Donald Rumsfeld, secretary of defense
Karl Rove, senior political adviser to the president
George Bush, President
Richard Perle, defense policy adviser
Douglas Feith, defense policy undersecretary
Stephen Hadley, deputy national security adviser
Lewis Scooter Libby, chief of staff to the Vice-president

'Pax Americana' is clearly related to the official ' National Security Straregy of the USA' of September 2002, which revealed the imperial motivations of the Neocon team which dominated White House international policy decisions. Reading this NSS and its ancestors makes clear that the invasion of Irak was only a small piece of the Neocon Middle-East policy. Its aims were:

(1) Reinforcing American military presence in this part of the world. 'This is the more important', as Paul Wolfowitz, the brain behind the US imperial policy, mentioned in passing during his Vanity Fair interview in May 2000, '... that the U.S. and the Saudi government mutually agreed on the removal of American forces from Saudi Arabia. Their presence there ... has been a huge recruiting device for al Qaeda. ... one of bin Laden's principle grievances was the presence of so-called crusader forces on the holy land, Mecca and Medina.'

(2) Securing the US mid-east oil supplies. The first gulf war has been fought to prevent Saddam's control over Kuwaiti oil and potentially over Saudi Arabian oil. The present war had as one of its goals the pre-emption of the Russian-French-German efforts to master some of the mid-east oil through contracts signed with Irak. A glance over the Mid-East and Asia map shows the Afghanistan war to be part of the same design. In the late 90's Unocal, formerly 'Union Oil Company of California', negotiated with the Talibans and several former republics of the soviet bloc (Turkmenistan, Ouzbekistan etc.) the establishment of oil pipelines between Afghanistan and the Caspian sea and Pakistan. Formal contracts were rapidly signed by Unocal with the newly US-appointed president of Afghanistan Karzai (ex-consultant for Unocal and ex-CIA operative in the war of the Taliban against the USSR!!!), after the overthrow of the Taliban regime. Control of the oil supplies is an important element of world 'hegemony'.

(3) Establishing a new world (dis)order. Invading Irak without the OK of the UN, 'going it alone', was a clear message to the international community that from now on the US was ruling the world to spread democracy, freedom, and neoconservative free market economy ('Nation Building' ) throughout the world. For the Neocons, democracy is the Troyan horse of the US multinationals leading to the rule of money over the banana democracies.

One important reason for the decision to invade Afghanistan and Irak, rarely mentioned elsewhere, was dissuasion . Paul O'Neill received a memo from R. Rumsfeld: "What are we trying to achieve? ...dissuade nations from challenging our interests ... by 'asymmetric' responses" (this means in Rumsfeld's jargon: nuclear, chemical, biological and other non-conventional weapons).

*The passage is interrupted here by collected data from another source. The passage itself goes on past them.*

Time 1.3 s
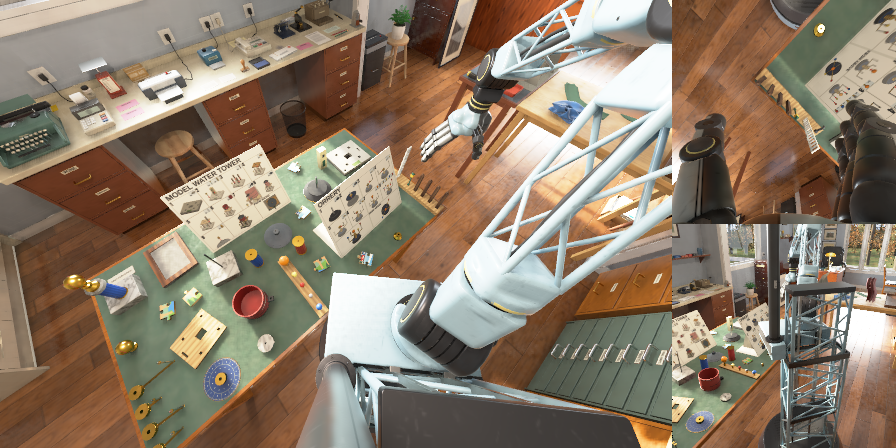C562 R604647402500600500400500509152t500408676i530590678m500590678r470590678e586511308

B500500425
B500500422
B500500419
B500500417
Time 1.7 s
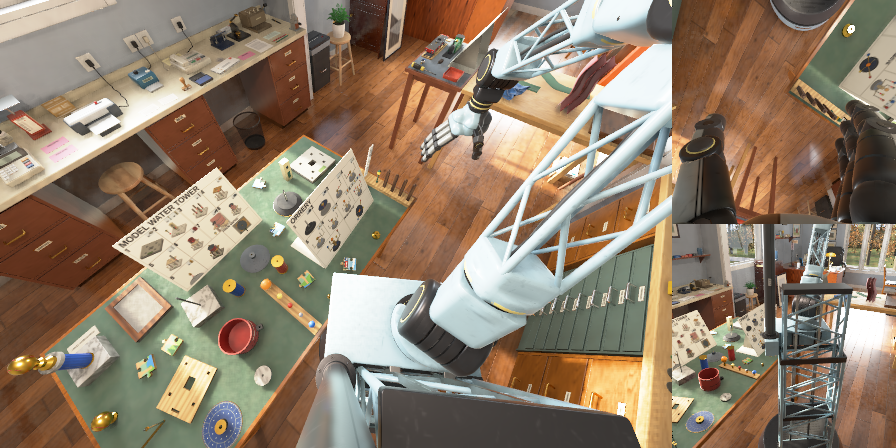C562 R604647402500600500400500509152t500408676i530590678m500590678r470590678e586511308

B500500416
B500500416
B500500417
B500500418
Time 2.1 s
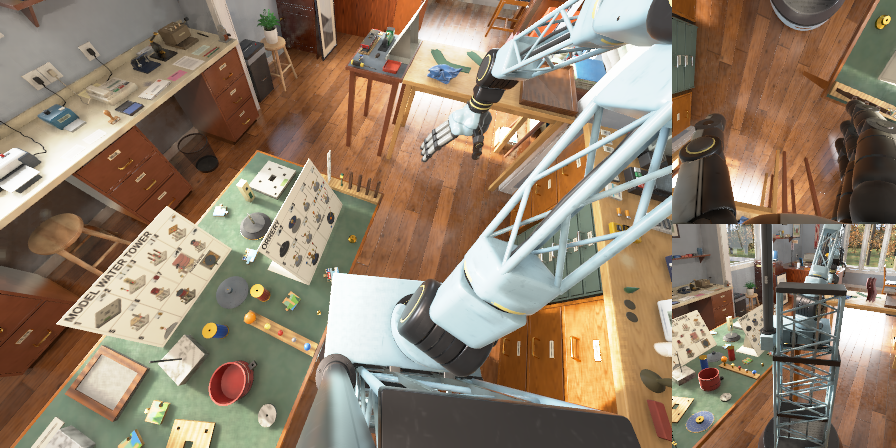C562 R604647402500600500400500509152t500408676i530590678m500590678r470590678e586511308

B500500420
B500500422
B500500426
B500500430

Among the targeted nations "China, Russia, Iran, Iraq, North Korea" are listed. O'Neill concluded about Rumsfeld memo: 'It described how everything fit together. "The focus on Saddam Hussein made sense only if the broader ideology" (that of the neocons, Cheney, Rumsfeld, Wolfowitz and cohorts)... "of a need to dissuade others from creating asymmetric threats - were to be embraced. That was the why".

Niall Ferguson argues in 'Colossus' that the US had little choice invading Irak because of the inept behaviour of the UN Security Council. But how can one further democracy in nations by establishing a US dictatorship over these countries, with the help of dictators like Pakistan's Musharaf, and against the public opinion of most allies, e.g. Spain, Italy, Britain? In my opinion, this can only be achieved through international democracy using a reorganized UN where no individual country but a majority of member states decide.